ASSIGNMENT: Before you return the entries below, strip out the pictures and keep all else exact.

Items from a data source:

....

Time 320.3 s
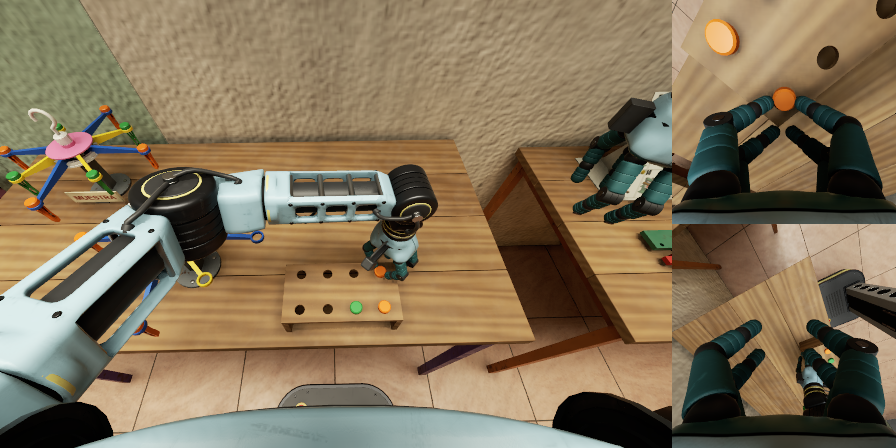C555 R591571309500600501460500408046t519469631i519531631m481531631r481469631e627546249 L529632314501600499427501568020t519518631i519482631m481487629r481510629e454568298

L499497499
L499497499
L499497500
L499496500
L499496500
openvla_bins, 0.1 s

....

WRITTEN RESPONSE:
Time 320.3 s
C555 R591571309500600501460500408046t519469631i519531631m481531631r481469631e627546249 L529632314501600499427501568020t519518631i519482631m481487629r481510629e454568298

L499497499
L499497499
L499497500
L499496500
L499496500
openvla_bins, 0.1 s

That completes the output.